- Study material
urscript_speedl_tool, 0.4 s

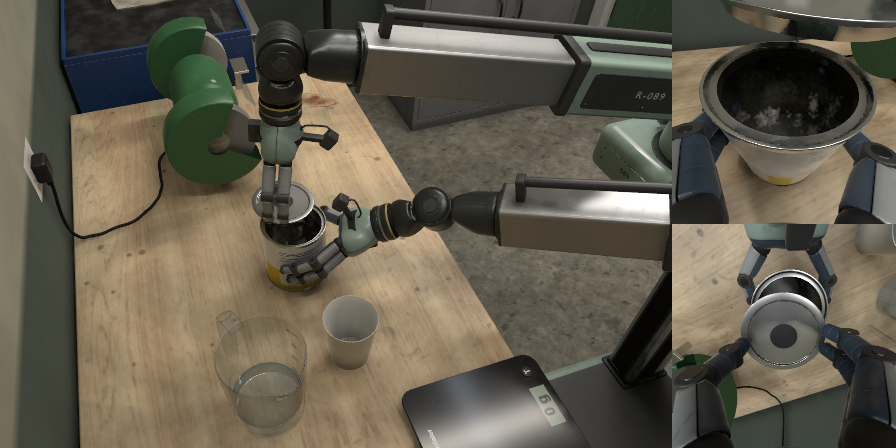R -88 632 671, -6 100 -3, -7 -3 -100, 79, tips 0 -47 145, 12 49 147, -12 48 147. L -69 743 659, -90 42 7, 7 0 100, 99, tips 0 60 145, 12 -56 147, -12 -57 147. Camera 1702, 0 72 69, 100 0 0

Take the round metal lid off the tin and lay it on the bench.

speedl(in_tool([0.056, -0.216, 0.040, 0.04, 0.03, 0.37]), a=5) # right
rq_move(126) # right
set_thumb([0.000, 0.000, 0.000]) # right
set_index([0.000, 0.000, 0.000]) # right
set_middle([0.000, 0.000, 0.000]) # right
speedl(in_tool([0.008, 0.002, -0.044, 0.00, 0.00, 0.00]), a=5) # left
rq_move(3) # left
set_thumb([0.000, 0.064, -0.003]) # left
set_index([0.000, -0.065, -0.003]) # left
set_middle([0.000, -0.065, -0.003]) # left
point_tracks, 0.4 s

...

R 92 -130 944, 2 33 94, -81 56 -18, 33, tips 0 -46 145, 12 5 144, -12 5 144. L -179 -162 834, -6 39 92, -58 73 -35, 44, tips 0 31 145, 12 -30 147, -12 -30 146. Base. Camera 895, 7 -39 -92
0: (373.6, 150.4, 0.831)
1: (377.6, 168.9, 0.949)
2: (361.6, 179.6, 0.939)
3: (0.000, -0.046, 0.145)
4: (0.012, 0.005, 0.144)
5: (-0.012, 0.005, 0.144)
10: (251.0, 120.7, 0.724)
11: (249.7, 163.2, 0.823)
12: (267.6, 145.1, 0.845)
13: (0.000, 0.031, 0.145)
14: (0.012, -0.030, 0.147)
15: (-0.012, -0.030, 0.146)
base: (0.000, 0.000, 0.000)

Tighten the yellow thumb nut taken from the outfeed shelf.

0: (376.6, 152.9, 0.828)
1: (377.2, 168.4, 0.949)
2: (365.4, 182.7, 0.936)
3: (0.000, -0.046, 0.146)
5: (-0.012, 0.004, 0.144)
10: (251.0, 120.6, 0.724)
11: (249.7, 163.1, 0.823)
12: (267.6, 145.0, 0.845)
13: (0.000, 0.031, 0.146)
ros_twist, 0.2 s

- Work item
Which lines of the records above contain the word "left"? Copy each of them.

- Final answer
speedl(in_tool([0.008, 0.002, -0.044, 0.00, 0.00, 0.00]), a=5) # left
rq_move(3) # left
set_thumb([0.000, 0.064, -0.003]) # left
set_index([0.000, -0.065, -0.003]) # left
set_middle([0.000, -0.065, -0.003]) # left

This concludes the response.